Des chercheurs américains ont passé nos habitudes alimentaires à la loupe et montré dans une nouvelle étude que sauter un repas, grignoter et ne respecter aucun horaire augmentait le risque cardiovasculaire.

Nos habitudes alimentaires ont changé en l’espace de 40 ans et la règle des trois repas quotidiens n’est plus toujours de vigueur. Or, planifier ses repas, ses en-cas et s’abstenir de sauter le petit déjeuner sont autant de saines mesures alimentaires à instaurer pour réduire tout risque de diabète, de maladie cardiaque et d’obésité.

C’est ce qui ressort d’une déclaration scientifique publiée le 30 janvier par l’American Heart Association dans sa revue: Circulation.

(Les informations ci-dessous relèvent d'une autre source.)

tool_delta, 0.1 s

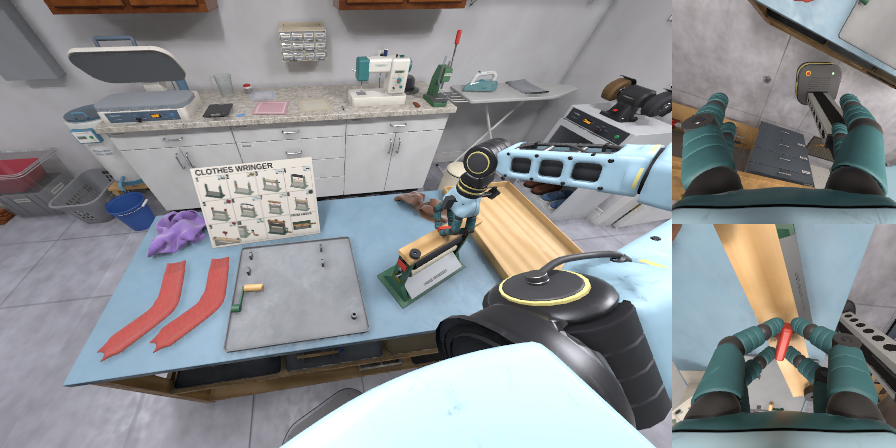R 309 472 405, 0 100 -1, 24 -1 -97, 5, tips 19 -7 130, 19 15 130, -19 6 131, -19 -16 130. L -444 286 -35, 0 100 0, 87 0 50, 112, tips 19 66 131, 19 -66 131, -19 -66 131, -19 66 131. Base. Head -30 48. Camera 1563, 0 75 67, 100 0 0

Une équipe de chercheurs de la Columbia University de New York (États-Unis) a en effet montré que l’heure des repas et leur fréquence est tout aussi importante que ce que l’on mange. Nos habitudes alimentaires sont en effet liées à des facteurs de risques et marqueurs biologiques tels que l’hypertension artérielle, l’obésité et la résistance à l’insuline.

Les scientifiques se sont notamment intéressés au déjeuner qui, de tous les repas, est celui a le plus pâti de nos changements de modes de vie.

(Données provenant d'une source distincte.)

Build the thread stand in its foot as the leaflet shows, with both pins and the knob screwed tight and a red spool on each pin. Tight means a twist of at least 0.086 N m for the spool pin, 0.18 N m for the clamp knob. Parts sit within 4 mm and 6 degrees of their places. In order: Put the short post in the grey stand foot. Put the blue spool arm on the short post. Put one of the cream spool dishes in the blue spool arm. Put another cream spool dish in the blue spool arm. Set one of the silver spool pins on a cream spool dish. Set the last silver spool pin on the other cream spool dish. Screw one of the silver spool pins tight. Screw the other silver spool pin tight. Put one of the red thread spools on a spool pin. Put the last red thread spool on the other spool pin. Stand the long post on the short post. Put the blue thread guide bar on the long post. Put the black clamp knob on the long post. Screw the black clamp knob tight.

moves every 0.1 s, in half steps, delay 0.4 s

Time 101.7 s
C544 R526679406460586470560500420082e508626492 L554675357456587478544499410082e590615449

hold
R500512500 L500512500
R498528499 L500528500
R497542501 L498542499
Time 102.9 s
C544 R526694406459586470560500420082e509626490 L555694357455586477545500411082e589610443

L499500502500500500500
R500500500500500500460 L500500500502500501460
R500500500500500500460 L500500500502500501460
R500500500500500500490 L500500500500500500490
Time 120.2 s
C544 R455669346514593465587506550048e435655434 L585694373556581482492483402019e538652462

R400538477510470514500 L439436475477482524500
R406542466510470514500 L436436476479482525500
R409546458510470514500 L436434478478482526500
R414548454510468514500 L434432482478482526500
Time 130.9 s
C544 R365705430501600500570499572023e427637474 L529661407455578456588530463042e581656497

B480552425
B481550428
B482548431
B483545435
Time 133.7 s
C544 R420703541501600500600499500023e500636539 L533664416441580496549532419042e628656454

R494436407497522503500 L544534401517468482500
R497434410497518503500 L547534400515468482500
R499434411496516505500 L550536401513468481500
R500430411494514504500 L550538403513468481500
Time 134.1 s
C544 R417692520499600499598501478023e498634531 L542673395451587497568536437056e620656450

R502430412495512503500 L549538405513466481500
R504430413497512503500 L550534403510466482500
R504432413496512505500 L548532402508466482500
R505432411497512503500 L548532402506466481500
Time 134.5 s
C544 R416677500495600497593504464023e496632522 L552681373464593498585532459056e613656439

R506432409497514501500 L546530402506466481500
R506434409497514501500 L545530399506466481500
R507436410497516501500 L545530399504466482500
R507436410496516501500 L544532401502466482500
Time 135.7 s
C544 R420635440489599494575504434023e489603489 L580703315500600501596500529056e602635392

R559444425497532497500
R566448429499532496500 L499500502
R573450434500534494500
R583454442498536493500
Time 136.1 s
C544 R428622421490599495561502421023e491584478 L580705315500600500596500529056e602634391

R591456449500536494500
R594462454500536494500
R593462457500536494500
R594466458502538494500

Après avoir compilé les différents travaux déjà menés sur le sujet, les chercheurs ont indiqué que celles et ceux qui s’y adonnaient quotidiennement étaient moins susceptibles d’avoir des taux de cholestérol et de tension artérielle élevés au contraire de ceux qui s’en passaient. Les 20 à 30 % de personnes n’ayant pas le temps de déjeuner et adeptes du grignotage tout au long de la journée étaient plus à risque de prendre du poids, de devenir obèse, d’avoir un diabète et un infarctus.

«L’heure des repas peut affecter la santé en raison de son impact sur l’horloge interne de l’organisme. Les études animales montrent que les animaux nourris à un moment d’inactivité, comme lorsqu’ils dorment, voient leur horloge interne réinitialisée d’une façon qui peut modifier le métabolisme nutritionnel, résultant d’une plus forte prise de poids, d’une insulinorésistance et d’une inflammation. Toutefois, des travaux complémentaires nécessiteraient d’être menés sur les humains avant que cela ne soit établi comme un fait», explique Marie-Pierre St-Onge, auteure principale de cette étude.

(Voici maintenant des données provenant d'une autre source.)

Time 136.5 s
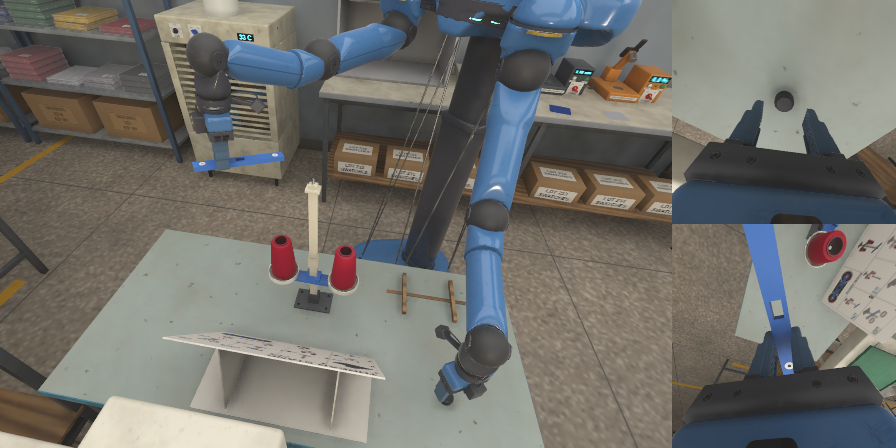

L’équipe a également montré un lien entre le jeûne occasionnel, soit de temps en temps, ou 1 à 2 fois par semaine, et la perte de poids, au moins à court terme.

Enfin, ses résultats indiquent que souper tardivement pourrait augmenter le risque cardiovasculaire, même si des investigations supplémentaires méritent d’être menées.

Les auteurs de cette étude recommandent de manger avec attention et de planifier à la fois l’heure des repas et leurs contenus pour «lutter contre l’alimentation émotionnelle» qui nous pousse à manger, même sans faim.